Un esperto in cybersecurity avverte che l'entusiasmo per ChatGPT è una bolla insostenibile.
Mentre i leader del settore difendono una crescita sostenibile, gli analisti ricordano casi storici di sovravalutazione e suggeriscono prudenza di fronte alla velocità e al volume degli investimenti attuali
L'entusiasmo globale verso l'intelligenza artificiale e strumenti come ChatGPT ha spinto investimenti milionari nel settore tecnologico.
Tuttavia, voci critiche avvertono che questa espansione potrebbe stia gonfiando una bolla difficile da sostenere.
Shlomo Kramer, co-fondatore dell'azienda di cybersecurity Cato Networks, ha affermato che l'entità degli investimenti in IA non è giustificata dai risultati attuali e che, prima o poi, molte aziende potrebbero affrontare gravi conseguenze se la realtà non corrisponderà alle aspettative generate.
La crescita dell'intelligenza artificiale è stata così rapida che molte aziende hanno messo il loro futuro in gioco con l'automazione e il trattamento dei dati su larga scala.
ChatGPT e altri modelli generativi hanno alimentato la percezione che l'IA sarà il motore dominante dell'economia e dell'innovazione nei prossimi anni.

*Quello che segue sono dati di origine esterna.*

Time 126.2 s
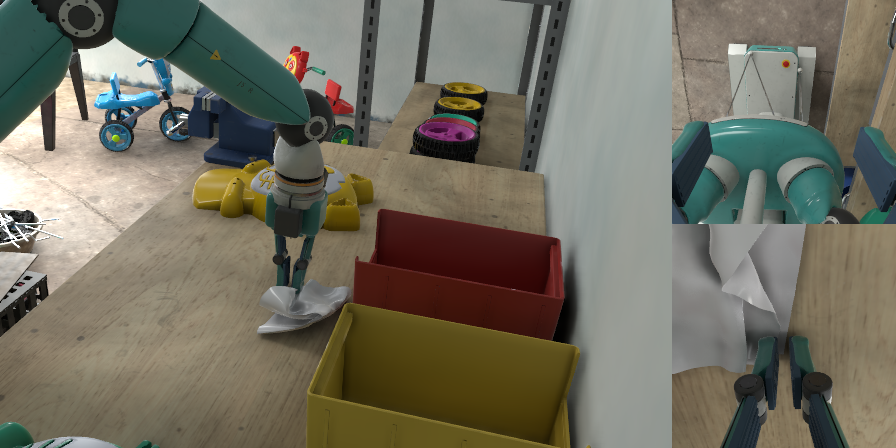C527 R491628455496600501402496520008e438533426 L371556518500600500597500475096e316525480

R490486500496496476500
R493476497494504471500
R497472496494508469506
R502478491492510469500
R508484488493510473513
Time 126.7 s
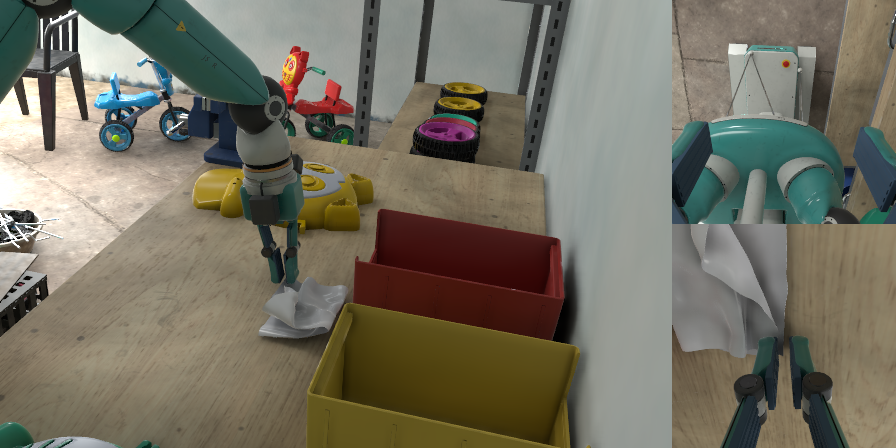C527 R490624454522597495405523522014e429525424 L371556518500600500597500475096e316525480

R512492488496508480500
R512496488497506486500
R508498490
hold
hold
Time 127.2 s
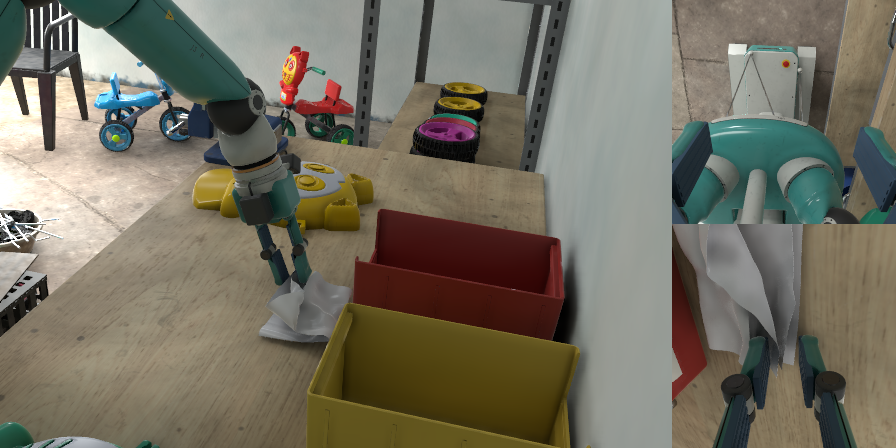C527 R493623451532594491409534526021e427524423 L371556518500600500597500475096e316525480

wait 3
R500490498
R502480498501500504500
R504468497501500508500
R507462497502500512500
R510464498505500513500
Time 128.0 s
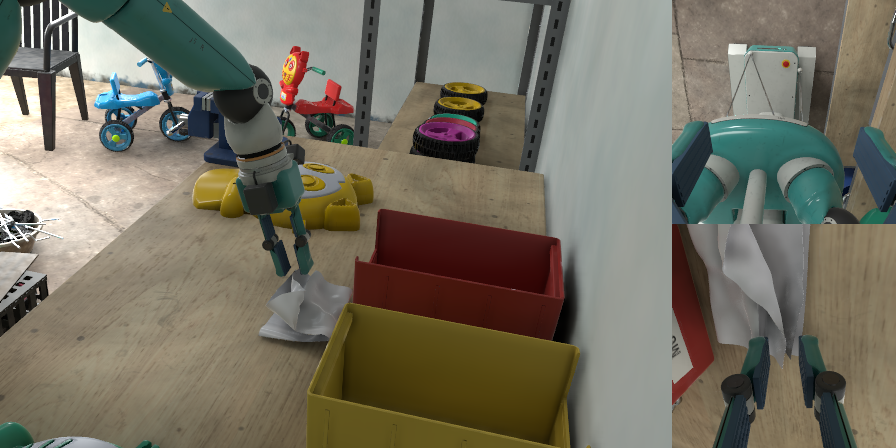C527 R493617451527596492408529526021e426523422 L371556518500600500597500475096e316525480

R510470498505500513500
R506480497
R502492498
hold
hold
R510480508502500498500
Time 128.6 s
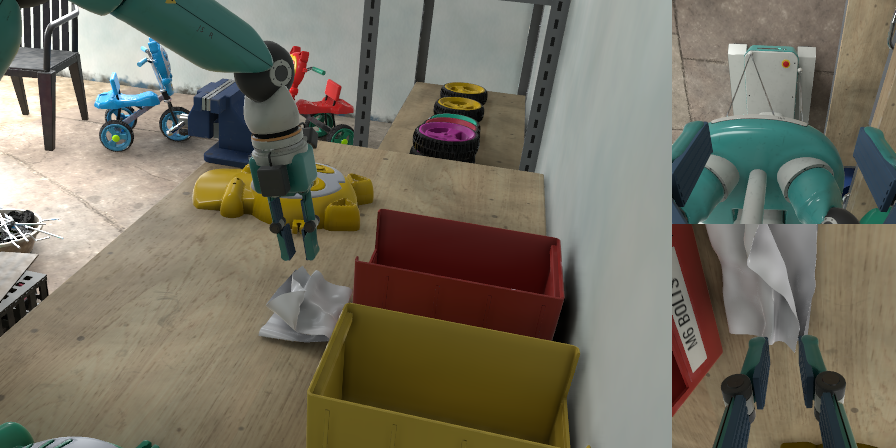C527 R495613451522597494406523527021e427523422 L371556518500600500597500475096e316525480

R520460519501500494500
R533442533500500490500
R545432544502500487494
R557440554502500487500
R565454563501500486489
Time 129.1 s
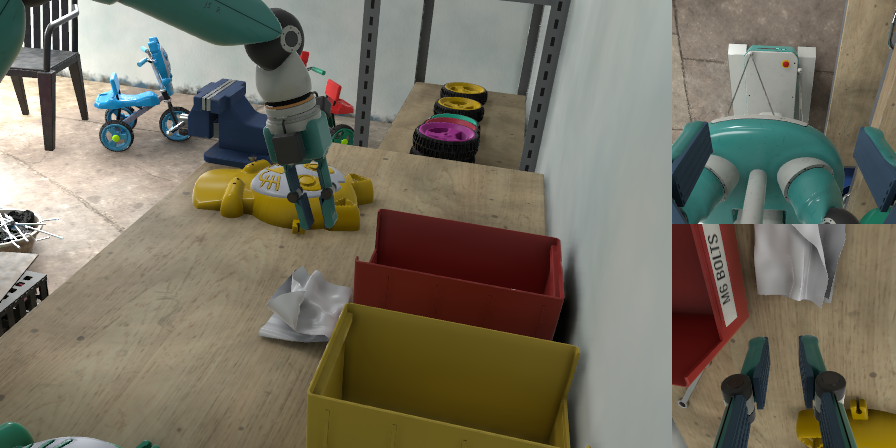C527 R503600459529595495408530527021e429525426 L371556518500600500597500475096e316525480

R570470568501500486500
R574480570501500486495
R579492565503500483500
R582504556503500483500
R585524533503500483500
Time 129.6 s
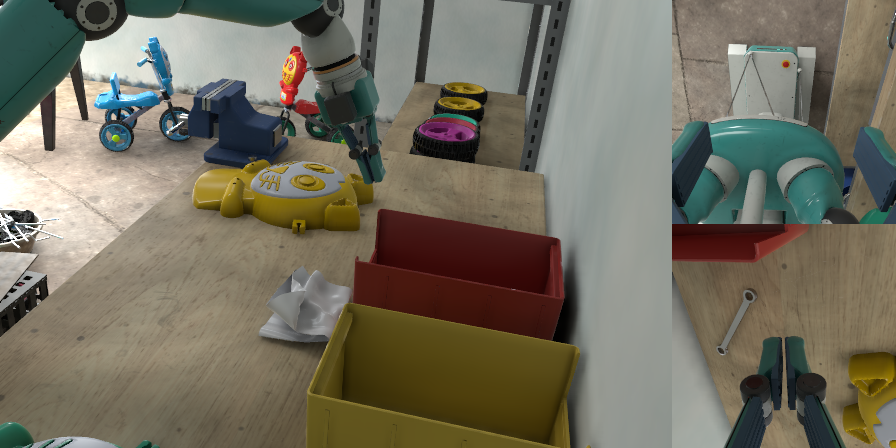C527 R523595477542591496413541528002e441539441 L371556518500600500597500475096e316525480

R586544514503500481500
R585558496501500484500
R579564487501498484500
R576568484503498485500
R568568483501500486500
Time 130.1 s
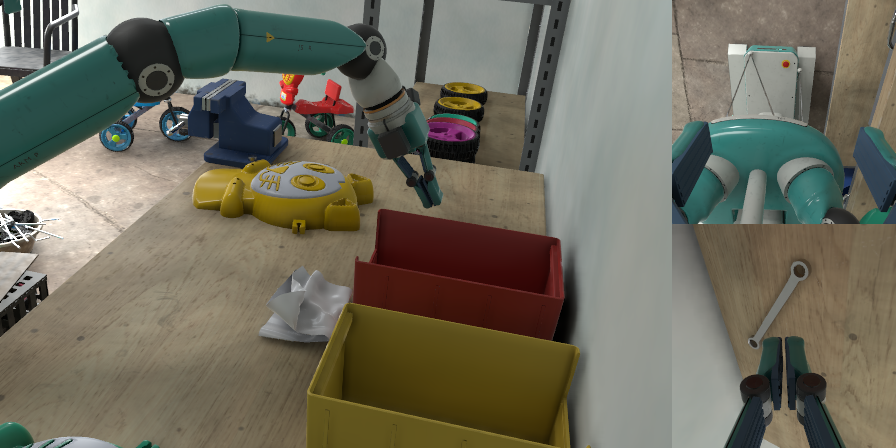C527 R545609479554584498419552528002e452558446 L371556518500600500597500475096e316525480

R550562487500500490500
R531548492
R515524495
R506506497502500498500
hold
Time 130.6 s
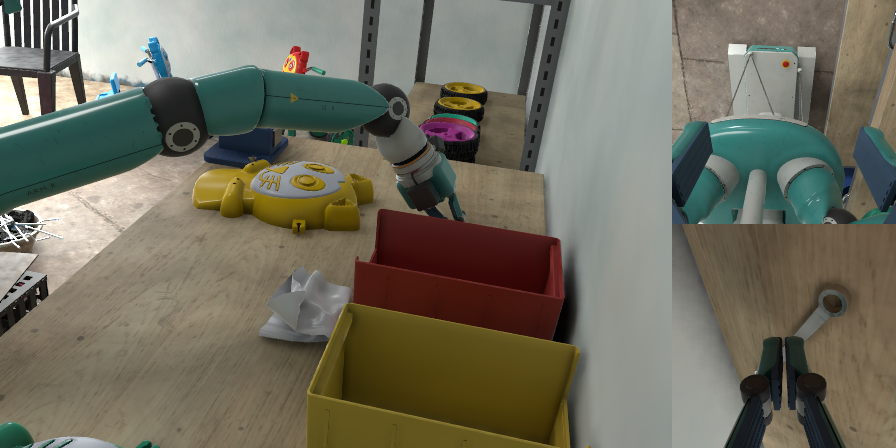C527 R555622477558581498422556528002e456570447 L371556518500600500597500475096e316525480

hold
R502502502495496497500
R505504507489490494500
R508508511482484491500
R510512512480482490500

Ma secondo Kramer, esiste una disconnessione tra la promessa e i benefici reali ottenuti finora.
Perché gli esperti avvertono di una bolla nell'IA
Kramer non ha esitato a definire il fenomeno una "bolla da manuale".
In dichiarazioni a Business Insider, ha sottolineato che gli investimenti nell'intelligenza artificiale sono sovravalutati e che la tecnologia non progredisce nella stessa misura del capitale destinato al suo sviluppo.